Legacy System Integration is one of the biggest technical challenges growing software companies face. At SynthWeb, roughly 30 percent of our Product Engineering Solutions engagements begin with legacy system integration in sprint one. The client has a new product — a customer-facing app, an internal dashboard, a reporting layer — and it needs to talk to a system that was built a decade ago by someone no longer at the company. There is no API documentation. There is no test environment. There may not even be a clear point of contact who knows how the old system works.
This is not an unusual situation. It is the normal situation. And the pattern for handling it reliably is not clever engineering — it is choosing the right integration pattern before writing a line of code.

Pattern 1: Legacy System Integration through REST APIs
The best case. The legacy system has a documented API, credentials are available, and the endpoints cover the data you need. The approach: build a thin adapter layer that translates between the legacy API’s data format and your new system’s domain model. This keeps the coupling contained — if the legacy API changes, only the adapter changes, not the whole application.
Timeline: one to two weeks. The risk is that the API documentation is out of date, which it usually is. Always build a test harness against the live API before estimating—the documentation and the actual behaviour are often different. This approach is also consistent with AWS application modernization guidance, which recommends validating integrations early to reduce deployment risk. This is mistake number one that turns a two-week integration into a six-week one.
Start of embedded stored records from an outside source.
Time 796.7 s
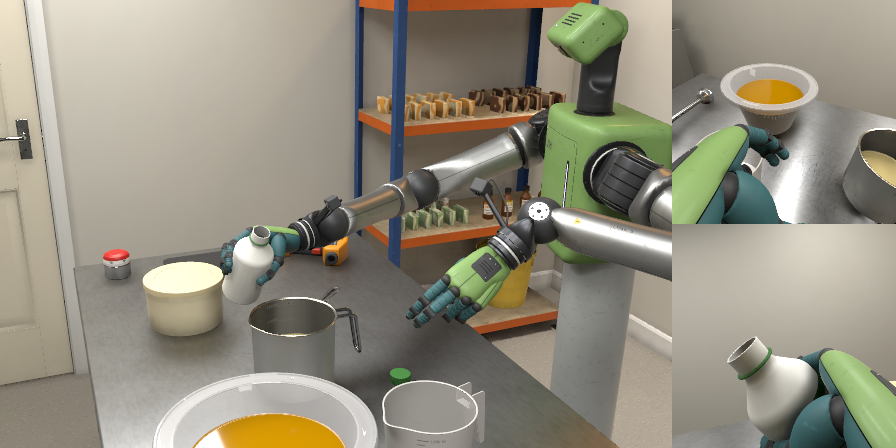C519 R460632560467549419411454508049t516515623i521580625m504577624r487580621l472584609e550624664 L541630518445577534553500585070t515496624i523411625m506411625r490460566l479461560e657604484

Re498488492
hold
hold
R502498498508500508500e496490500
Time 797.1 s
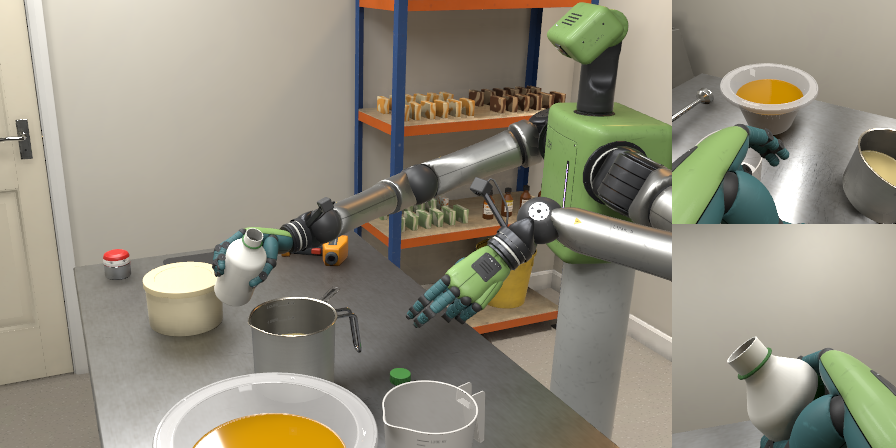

Pattern 2: Legacy System Integration through Database Read Access
No API. The legacy system owns a database that you are allowed to read. The approach: create a read replica or direct read access, identify the tables you need, and replicate the relevant data into your new system’s schema on a scheduled basis. Your new system owns its own copy of the data and does not depend on the legacy system’s availability for normal operation.
Timeline: two to four weeks, depending on schema complexity. The constraint is that you cannot write back to the legacy database — this pattern is read-only. For bidirectional sync, you need pattern 3 or a purpose-built integration layer.
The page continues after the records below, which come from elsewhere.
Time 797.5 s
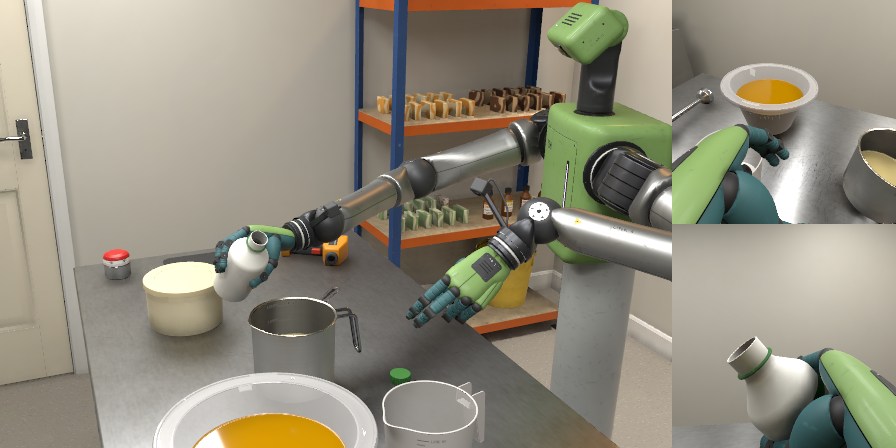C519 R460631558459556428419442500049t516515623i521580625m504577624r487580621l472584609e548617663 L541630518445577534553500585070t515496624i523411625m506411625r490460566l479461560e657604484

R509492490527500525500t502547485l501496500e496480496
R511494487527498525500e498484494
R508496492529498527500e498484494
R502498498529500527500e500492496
Pattern 3: Legacy System Integration using the Strangler Fig Pattern
The legacy system is being replaced gradually. New functionality goes into the new system. Existing functionality stays in the legacy system until it can be migrated. A routing layer directs traffic to the right system based on what is being requested. Over time, the legacy system handles less and less until it can be decommissioned. This migration strategy follows the Strangler Fig Pattern described by Martin Fowler.
Timeline: three to twelve months, depending on scope. This is the pattern used in our Freight Alliance case study — a logistics aggregation platform that had to connect to multiple carrier systems simultaneously, each with a different integration pattern, while gradually replacing legacy carrier management functionality. The strangler fig let us ship production value in sprint two while migrating legacy data in parallel over six sprints.
Pattern 4: File-based / SFTP
The legacy system cannot provide an API and you cannot access the database. But it can export a CSV or XML file on a schedule. The approach: ingest the file, parse the format, and load it into your system’s data model. Inelegant, reliable, and often the only option for older ERP and accounting systems.
Timeline: one to two weeks. The risk is format instability — if the legacy system changes its export format without notice, your integration breaks silently. Build format validation on every import and alert on deviation.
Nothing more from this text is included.